Gerald Rubin on Ray Gesteland
  Gerald Rubin     Biography    
Recorded: 30 May 2003

So my second summer here I was very friendly with a young lady who lived in ____who was a dishwasher in the lab. And one night we decided that the lab was sort of boring, you know, that have these gray, you know, the metal gray drawers and the lab would be much better if it was more colorful. So we went to the hardware store and bought bright colored spray paint. And we spray-painted each of the drawers in the lab a different color like bright orange, bright yellow, bright red. And actually we did a very good job. The paint job was very good.
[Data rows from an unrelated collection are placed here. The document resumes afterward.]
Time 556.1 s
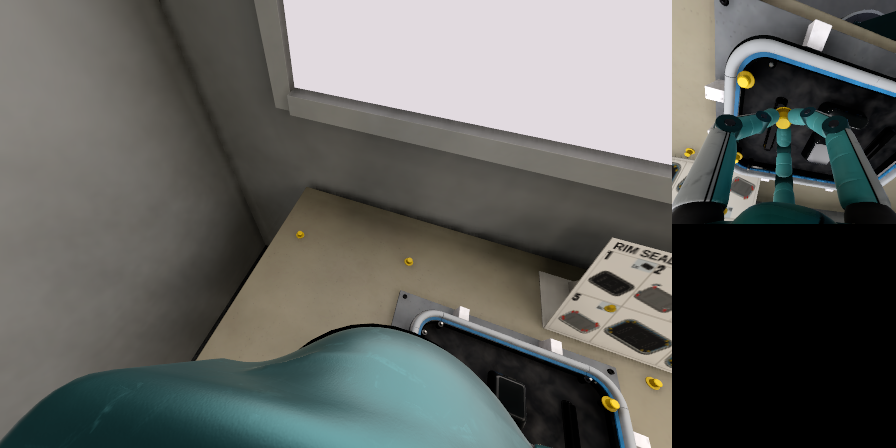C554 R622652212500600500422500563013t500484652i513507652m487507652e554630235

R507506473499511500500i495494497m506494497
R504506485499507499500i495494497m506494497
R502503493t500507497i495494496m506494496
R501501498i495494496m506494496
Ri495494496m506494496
But still I remember realizing that at about one o’clock in the morning, what have we done because I could imagine, you know, some undergraduate in my lab spray painted the lab, you know. So I was very nervous. So I came in the next morning, I got there early because I wanted to be there before Ray came in. I figured I better be there. And he came in and he looked at it he said, “Very nice,” and then he walked back into his office. And for the thirty years I’ve never gotten him to ever tell me what he really thought. So, I mean, I’ve never seen Ray visibly get angry or yell at anyone or whatever. So, if somebody did that at in my lab they’d probably be dead. So that was sort of one of my favorite, you know, Ray stories. That says what kind of, you know, person he was.
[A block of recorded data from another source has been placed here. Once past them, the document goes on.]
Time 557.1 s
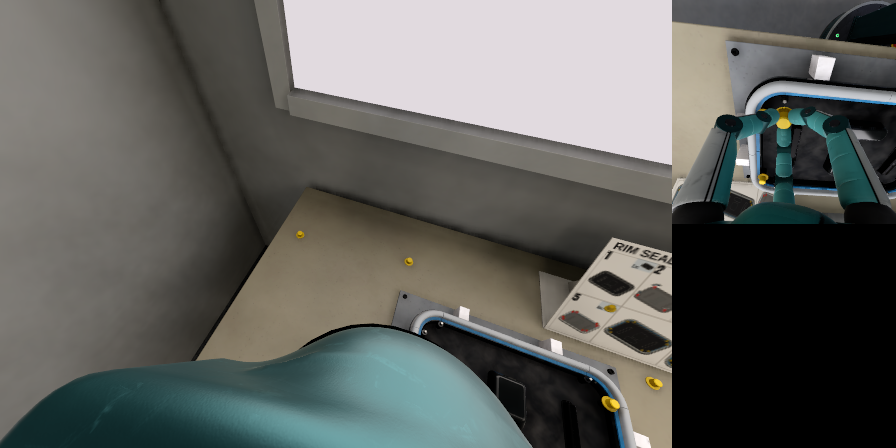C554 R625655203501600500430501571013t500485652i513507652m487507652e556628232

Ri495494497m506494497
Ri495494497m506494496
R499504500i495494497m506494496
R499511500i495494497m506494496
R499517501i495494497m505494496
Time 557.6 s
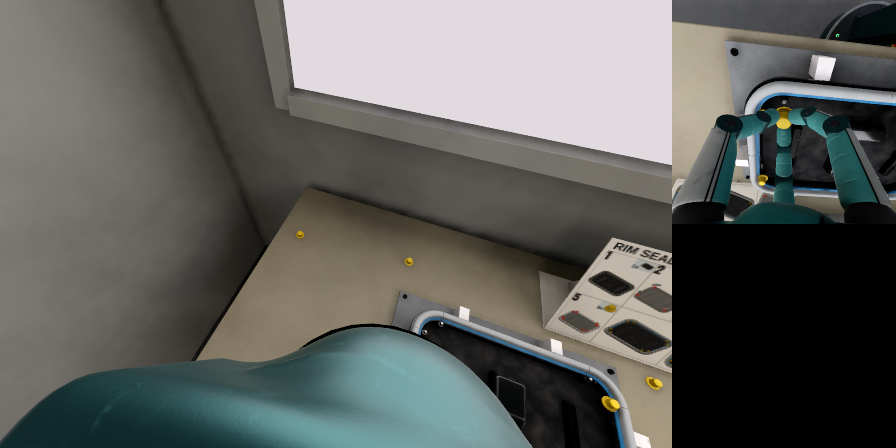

I can tell you another story. When I was here Bernard Hirt was here. And he was purifying lots of SV40 virus. And he was lyophilizing. And I was in doing triptic peptide fingerprinting. And we had to use a chemical, performic acid, to oxidation. And then you had put it on the lyophilizer, and no one told me that it was very important to close off any one else’s samples because the performic acid that would be coming off your sample would affect other people’s samples if they are on the same machine. So I didn’t know that. I didn’t know, at eleven o’clock at night I put my sample on there. And someone told me, oh, you shouldn’t have done that. And then I had to call Ray up at home. And Ray came in and Bernard Hirt had this whole big viral sample there, and I had to call Bernard Hirt at 11:30 at night and he came in his bathrobe and I had to explain that I had just ruined a month of his work basically. And again, Ray was very calm and no one got mad. I realized how unusual these things were at the time. So Ray is just one of my favorite people. He’s just wonderful, kind, gentle, nice person.
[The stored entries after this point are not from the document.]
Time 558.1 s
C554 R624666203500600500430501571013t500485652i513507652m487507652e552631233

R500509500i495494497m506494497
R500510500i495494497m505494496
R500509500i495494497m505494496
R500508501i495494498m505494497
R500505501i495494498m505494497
Gerald Rubin is a geneticist, molecular and cell biologist. As Director of the Berkeley Drosophila Genome Project, he led the sequencing of the entire fruit fly genome. Currently, as Vice President and Director of the Janelia Farm Research Campus at the Howard Hughes Medical Institute in Ashburn, Virginia, his research focus is on developing the biological and computer tools that are capable of analyzing and displaying the vast amount of information available from the genomic DNA sequencing of the fruit fly. He uses these advanced techniques to decipher gene regulation and expression at a genome-wide level in Drosophila and determine the function of certain fruit fly genes.

Gerald Rubin is also a professor of Genetics and Development at the University of California, Berkeley. He came to Cold Spring Harbor Laboratory as an URP (Undergraduate Research Program) in the early 70’s working under Lionel Crawford and Ray Gesteland before moving to Cambridge to earn his Ph.D. in molecular biology. He did postdoctoral work at Stanford University School of Medicine and became an assistant professor of biological chemistry at Harvard Medical School prior to commencing his genetics professorship at Berkeley in 1983.

Gerald Rubin is a member of the National Academy of Sciences and the Institute of Medicine. Among the awards he has received is the American Chemical Society Eli Lilly Award in biological chemistry.